Posted to user@pig.apache.org by Mark <st...@gmail.com> on 2013/03/27 19:46:18 UTC

Sorting/Partitioning of Pig output

I understand in the traditional map/reduce paradigm that each key will get sent to the same reducer sorted but in pig there is no such thing as a "key".  I'm curious to know how pig knows to which reducer to send its output to?

So when creating a custom StoreFunc is there any guarentee on the ordering of Tuples that come into putNext?

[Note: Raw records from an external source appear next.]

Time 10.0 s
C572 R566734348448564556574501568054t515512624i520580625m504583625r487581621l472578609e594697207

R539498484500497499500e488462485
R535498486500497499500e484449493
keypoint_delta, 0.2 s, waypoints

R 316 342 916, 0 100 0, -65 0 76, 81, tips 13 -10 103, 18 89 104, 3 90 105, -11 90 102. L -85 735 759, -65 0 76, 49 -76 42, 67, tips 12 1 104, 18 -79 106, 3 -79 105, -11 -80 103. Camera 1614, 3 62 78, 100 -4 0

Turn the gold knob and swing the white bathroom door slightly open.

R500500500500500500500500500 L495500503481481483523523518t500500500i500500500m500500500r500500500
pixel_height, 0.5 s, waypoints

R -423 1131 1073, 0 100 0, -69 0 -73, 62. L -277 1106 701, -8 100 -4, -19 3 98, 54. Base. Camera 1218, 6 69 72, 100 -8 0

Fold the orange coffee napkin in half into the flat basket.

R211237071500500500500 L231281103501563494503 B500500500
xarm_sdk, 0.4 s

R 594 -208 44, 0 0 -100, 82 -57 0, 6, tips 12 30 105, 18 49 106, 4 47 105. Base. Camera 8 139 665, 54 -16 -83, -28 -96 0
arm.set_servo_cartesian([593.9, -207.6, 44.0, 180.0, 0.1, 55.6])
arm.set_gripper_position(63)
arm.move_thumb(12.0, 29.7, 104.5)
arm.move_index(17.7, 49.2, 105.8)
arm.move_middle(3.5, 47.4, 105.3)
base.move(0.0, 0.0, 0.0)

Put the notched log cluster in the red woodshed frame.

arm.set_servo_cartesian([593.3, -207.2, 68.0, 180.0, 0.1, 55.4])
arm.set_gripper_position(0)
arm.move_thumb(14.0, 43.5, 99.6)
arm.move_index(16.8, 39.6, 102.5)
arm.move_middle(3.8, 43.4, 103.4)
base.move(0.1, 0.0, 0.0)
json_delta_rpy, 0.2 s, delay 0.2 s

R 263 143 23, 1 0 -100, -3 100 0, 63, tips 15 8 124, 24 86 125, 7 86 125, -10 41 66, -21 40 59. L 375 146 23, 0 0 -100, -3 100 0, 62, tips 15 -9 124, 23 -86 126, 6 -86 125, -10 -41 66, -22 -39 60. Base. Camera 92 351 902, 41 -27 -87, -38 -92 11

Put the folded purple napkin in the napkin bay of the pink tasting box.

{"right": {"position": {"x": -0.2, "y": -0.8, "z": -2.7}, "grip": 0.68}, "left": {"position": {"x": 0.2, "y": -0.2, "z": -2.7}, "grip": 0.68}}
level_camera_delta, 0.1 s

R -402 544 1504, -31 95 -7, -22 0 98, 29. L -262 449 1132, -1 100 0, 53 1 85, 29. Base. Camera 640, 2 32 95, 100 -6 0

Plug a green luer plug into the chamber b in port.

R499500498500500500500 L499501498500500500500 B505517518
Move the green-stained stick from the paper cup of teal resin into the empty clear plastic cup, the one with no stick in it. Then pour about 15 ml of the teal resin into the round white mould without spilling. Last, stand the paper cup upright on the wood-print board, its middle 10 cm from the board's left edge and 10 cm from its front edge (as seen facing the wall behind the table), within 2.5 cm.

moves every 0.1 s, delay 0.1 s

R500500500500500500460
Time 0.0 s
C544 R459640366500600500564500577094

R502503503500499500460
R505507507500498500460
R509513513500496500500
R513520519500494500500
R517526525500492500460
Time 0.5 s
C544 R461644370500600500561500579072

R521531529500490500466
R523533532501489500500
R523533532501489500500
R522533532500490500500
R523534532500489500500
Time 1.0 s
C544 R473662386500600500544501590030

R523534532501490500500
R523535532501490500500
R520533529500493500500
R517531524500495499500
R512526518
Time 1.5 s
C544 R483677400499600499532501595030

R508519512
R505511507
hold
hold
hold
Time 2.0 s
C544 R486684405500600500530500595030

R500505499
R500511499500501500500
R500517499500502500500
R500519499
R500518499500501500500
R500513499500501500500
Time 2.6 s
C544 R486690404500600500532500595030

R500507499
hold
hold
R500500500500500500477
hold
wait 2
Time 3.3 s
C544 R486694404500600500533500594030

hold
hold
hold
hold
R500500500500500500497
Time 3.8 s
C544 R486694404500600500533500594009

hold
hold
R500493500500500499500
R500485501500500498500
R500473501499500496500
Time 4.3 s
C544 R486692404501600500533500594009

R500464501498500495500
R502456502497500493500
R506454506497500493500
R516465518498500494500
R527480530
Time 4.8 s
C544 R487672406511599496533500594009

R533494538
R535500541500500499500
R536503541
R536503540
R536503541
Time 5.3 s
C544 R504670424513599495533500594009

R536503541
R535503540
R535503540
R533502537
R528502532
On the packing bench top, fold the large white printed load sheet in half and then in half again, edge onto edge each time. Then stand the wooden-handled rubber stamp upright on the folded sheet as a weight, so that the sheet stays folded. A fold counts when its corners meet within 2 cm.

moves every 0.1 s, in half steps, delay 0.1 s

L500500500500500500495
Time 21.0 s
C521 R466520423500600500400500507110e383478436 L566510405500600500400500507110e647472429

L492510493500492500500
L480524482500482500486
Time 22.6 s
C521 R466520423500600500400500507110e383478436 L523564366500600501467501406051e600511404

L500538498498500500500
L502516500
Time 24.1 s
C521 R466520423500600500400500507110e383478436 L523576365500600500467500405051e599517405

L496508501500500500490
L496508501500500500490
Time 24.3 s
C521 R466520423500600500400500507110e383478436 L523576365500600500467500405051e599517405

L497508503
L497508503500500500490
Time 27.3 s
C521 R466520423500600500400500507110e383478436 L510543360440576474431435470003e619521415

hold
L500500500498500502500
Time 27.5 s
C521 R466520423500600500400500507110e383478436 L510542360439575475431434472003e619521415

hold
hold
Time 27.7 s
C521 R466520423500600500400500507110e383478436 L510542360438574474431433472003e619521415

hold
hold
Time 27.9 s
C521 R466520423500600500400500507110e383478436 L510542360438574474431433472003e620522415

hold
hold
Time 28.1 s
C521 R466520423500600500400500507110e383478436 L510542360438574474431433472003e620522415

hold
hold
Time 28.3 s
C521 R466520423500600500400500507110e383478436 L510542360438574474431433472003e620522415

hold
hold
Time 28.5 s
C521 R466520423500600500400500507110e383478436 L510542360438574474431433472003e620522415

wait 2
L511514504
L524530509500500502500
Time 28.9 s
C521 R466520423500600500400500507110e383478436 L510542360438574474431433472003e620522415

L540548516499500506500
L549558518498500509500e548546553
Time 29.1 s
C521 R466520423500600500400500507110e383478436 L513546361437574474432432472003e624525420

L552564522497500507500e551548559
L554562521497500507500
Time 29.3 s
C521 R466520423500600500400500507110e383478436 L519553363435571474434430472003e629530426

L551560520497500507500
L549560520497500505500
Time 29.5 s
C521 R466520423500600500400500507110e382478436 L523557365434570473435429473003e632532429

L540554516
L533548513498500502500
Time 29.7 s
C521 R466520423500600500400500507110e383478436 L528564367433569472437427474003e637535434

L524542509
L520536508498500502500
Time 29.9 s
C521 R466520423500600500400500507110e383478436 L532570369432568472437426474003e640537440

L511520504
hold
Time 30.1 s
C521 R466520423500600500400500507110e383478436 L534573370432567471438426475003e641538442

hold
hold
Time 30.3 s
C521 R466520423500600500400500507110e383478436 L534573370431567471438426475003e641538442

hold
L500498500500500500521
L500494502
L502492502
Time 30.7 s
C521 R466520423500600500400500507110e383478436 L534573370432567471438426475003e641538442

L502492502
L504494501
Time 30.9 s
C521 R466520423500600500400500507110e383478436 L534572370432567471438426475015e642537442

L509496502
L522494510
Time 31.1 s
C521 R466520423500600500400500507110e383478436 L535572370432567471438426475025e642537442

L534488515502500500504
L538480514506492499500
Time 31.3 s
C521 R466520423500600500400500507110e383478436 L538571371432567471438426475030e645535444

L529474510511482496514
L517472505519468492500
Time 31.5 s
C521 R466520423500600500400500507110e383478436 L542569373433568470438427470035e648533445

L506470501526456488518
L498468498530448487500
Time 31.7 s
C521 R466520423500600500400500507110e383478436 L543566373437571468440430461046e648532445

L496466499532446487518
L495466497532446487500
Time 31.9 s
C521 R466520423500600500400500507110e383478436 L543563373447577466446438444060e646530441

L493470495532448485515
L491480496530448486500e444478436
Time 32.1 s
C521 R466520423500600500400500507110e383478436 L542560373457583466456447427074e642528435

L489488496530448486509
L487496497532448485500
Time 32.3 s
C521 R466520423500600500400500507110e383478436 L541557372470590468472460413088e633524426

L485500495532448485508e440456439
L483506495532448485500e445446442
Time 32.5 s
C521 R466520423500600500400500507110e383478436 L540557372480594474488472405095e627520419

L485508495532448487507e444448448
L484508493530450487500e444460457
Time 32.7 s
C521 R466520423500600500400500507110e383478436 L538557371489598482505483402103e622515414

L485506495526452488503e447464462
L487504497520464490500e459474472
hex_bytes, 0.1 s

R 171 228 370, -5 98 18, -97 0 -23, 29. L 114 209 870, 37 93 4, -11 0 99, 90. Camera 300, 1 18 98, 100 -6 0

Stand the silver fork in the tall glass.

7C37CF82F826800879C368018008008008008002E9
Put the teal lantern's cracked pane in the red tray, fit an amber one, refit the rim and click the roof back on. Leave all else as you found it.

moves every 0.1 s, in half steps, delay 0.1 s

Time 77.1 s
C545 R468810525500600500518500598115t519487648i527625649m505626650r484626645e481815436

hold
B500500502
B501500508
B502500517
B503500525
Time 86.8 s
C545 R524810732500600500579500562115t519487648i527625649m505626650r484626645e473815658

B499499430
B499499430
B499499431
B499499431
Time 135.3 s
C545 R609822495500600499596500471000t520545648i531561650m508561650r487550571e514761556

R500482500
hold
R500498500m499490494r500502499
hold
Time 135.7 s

And another even more basic question. Do StoreFuncs operate at the Map phase or Reduce phase?

Thanks



Re: Sorting/Partitioning of Pig output

Posted by Yen SYU <ye...@gmail.com>.
My understanding is a StoreFunc in Pig has similar role as OutputFormat in
purely java mapreduce jobs.

On Wed, Mar 27, 2013 at 4:41 PM, Jonathan Coveney <jc...@gmail.com>wrote:

> as far as when the storefunc works, it depends on whether the job is map
> only or map/reduce. It'll work on the last phase. Generally this is the
> reduce phase.
>
> As far as how pig knows where to send it's output, there are keys in pig.
> Basically, a reduce job is necessary any time you have a group, join, or
> sort. In the case of a group or join, the key is the group key and the join
> key, respectively. In the case of a sort it is more complicated.
>
>
> 2013/3/27 Mark <st...@gmail.com>
>
> > I understand in the traditional map/reduce paradigm that each key will
> get
> > sent to the same reducer sorted but in pig there is no such thing as a
> > "key".  I'm curious to know how pig knows to which reducer to send its
> > output to?
> >
> > So when creating a custom StoreFunc is there any guarentee on the
> ordering
> > of Tuples that come into putNext?
> >
> > And another even more basic question. Do StoreFuncs operate at the Map
> > phase or Reduce phase?
> >
> > Thanks
> >
> >
> >
>

Re: Sorting/Partitioning of Pig output

Posted by Jonathan Coveney <jc...@gmail.com>.
as far as when the storefunc works, it depends on whether the job is map
only or map/reduce. It'll work on the last phase. Generally this is the
reduce phase.

As far as how pig knows where to send it's output, there are keys in pig.
Basically, a reduce job is necessary any time you have a group, join, or
sort. In the case of a group or join, the key is the group key and the join
key, respectively. In the case of a sort it is more complicated.


2013/3/27 Mark <st...@gmail.com>

> I understand in the traditional map/reduce paradigm that each key will get
> sent to the same reducer sorted but in pig there is no such thing as a
> "key".  I'm curious to know how pig knows to which reducer to send its
> output to?
>
> So when creating a custom StoreFunc is there any guarentee on the ordering
> of Tuples that come into putNext?
>
> And another even more basic question. Do StoreFuncs operate at the Map
> phase or Reduce phase?
>
> Thanks
>
>
>